Um berro cortante subitamente ressoou; todos se calaram e voltaram os olhos para o leito. Zhou Ziwei também deteve os passos e voltou-se para Zhou Mingshu.
O jovem, com esforço, forçou um único som: “Saiam!”
De súbito, todos compreenderam; olharam-na com crescente hostilidade, alguns chegando a ordenar que ela se retirasse.
“Ouviu? Ainda não vai embora? Uma donzela desrespeitando a mulher do próprio irmão — que escândalo!”
“Exatamente! O jovem mestre já falou, por que não sai? Que mais pretende?”
“Vá logo! Se irritar ainda mais o jovem mestre e agravar sua doença, então a família Zhou estará perdida!”
A concubina de rosa, perspicaz, logo entendeu a situação. Olhou Zhou Mingshu de soslaio, fingindo timidez: “Jovem mestre, sei que se compadece de mim, que deseja defender-me. Mas, afinal, ela é tua irmã; seria indelicado expulsá-la. Permita, ao menos, que eu lhe devolva o agravo.”
Zhou Ziwei observava a cena, quase buscando sementes de girassol com Wang Ma para assistir ao espetáculo.
Zhou Mingshu, tomado de ira, empalideceu, veias saltando no pescoço, e, reunindo toda a força, bradou: “Prendam-no!

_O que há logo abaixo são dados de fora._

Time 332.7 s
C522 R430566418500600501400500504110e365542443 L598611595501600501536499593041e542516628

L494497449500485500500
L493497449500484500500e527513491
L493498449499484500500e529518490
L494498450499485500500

Vocês — saiam!”
Todos se entreolharam, perplexos.
Zhou Ziwei levou a mão à testa e, dirigindo-se ao irmão, disse: “Expulse-os, mantenha o médico preso, deixe-me ficar e feche a porta. Se concorda comigo, apenas acene com a cabeça.”
Os olhos de Zhou Mingshu brilharam, ele acenou com entusiasmo.

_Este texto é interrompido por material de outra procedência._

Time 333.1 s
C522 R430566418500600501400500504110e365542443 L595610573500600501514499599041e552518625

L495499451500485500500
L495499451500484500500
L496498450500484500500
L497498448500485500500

Os rostos de todos mudaram de cor, sobretudo o da concubina de rosa, que, de tão contrariada, quase chorou antes de bater os pés e sair correndo.
Os demais, ainda que a contragosto, seguiram as ordens do jovem mestre: amarraram o médico e o jogaram no galpão, fecharam a porta e se postaram no pátio.

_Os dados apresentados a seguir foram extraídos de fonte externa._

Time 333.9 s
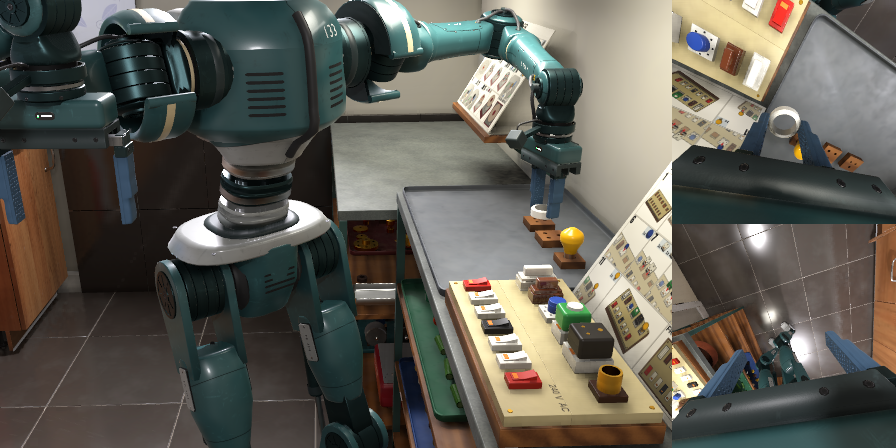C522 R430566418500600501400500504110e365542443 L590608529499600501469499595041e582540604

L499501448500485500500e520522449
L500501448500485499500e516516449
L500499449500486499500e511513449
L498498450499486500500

Zhou Ziwei olhou pela janela o pátio vazio, arrastou um banco e sentou-se ao lado de Zhou Mingshu, fitando-o com solenidade: “Irmão, sabes por que a família Zhou chegou a este ponto? Agora, a capital pertence ao príncipe herdeiro; caindo nosso pai, fomos como uma árvore partida ao meio. Ainda que te tornasses um erudito laureado, não escaparíamos das maquinações alheias.”
Ouvindo tais palavras, o olhar de Zhou Mingshu turvou-se. Outrora, a família Zhou fora próspera, e seu pai, honrado e elevado; mas, no fim, que destino tiveram?